A typical tool to analyze categorical data is to count the number of observation that fall into each of the groups.

Frequency of passengers by port of embarkation
embarked freq
Cherbourg 270
Queenstown 123
Southampton 914
NA 2

7.4.2 Relative frequency

The relative frequency is simply the frequency represented as a percentage rather than count. It is obtained by first computing the frequency and then calculating the relative frequency by dividing each count by the total.

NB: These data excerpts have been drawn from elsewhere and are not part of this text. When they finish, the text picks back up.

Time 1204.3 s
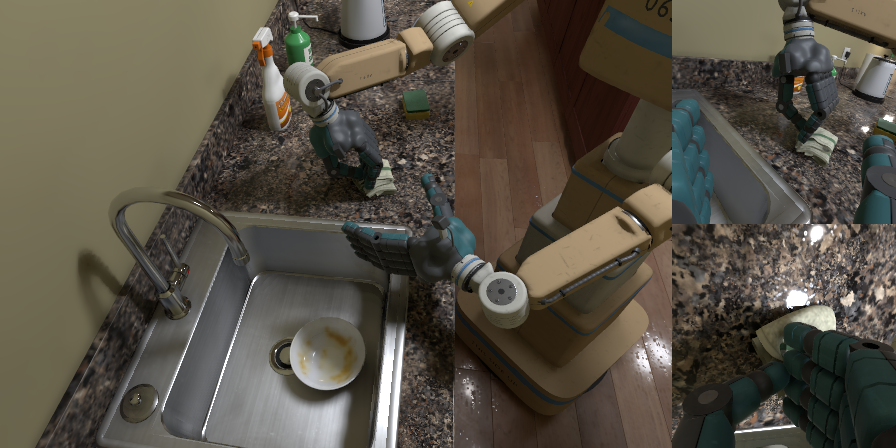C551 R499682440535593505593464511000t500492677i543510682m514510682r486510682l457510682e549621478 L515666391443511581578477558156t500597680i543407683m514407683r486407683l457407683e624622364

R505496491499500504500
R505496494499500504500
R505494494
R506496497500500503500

relative frequency of passengers by port of embarkation
embarked freq rel_freq
Cherbourg 270 0.2062643
Queenstown 123 0.0939649
Southampton 914 0.6982429
NA 2 0.0015279

7.4.2.1 Rounding the values

When we calculate the relative frequency, we obtain numbers with a lot of decimals. We can remove or add decimals by selecting our data and clicking on the or buttons, respectively.

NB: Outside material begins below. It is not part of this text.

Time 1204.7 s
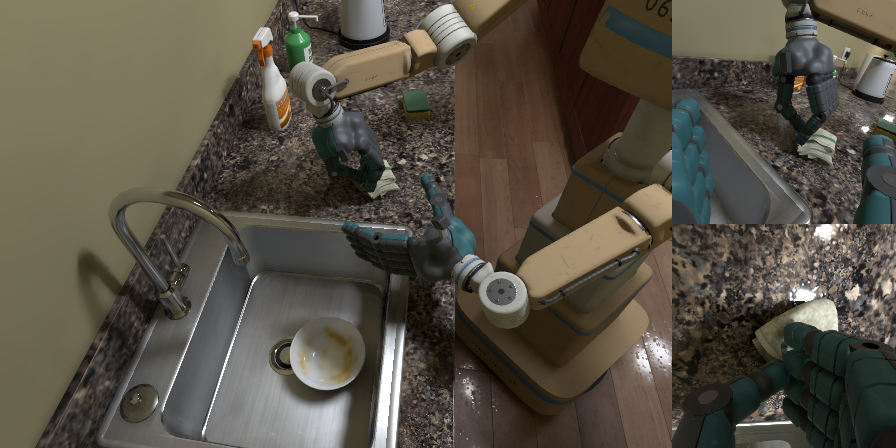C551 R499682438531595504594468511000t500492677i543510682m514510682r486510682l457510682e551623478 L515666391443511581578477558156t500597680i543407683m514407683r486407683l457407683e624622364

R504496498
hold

7.4.2.2 Converting the relative frequency to percentages

Another thing we might want to do is show the relative frequency as a percentage. This can be done by clicking the % button in excel.

relative frequency of passengers by port of embarkation
embarked freq rel_freq (%)
Cherbourg 270 20.6
Queenstown 123 9.4
Southampton 914 69.8
NA 2 0.2

7.4.3 Demo

In this video, I show you how to summarize categorical data using the frequency and the relative frequency.

7.5 Converting numerical data into categorical data

Just because a column in a dataset does not contain categorical data, doesn’t mean it can’t be transformed into categorical data. For examples, age groups (e.g. 0-17, 18-35, etc.) are groups (categorical) based on age (numerical). Here’s a video showing we can make that transformation in our Titanic dataset.

7.6 Summary

In this chapter, we learned how to produce clear and well presented tables to summarize categorical data.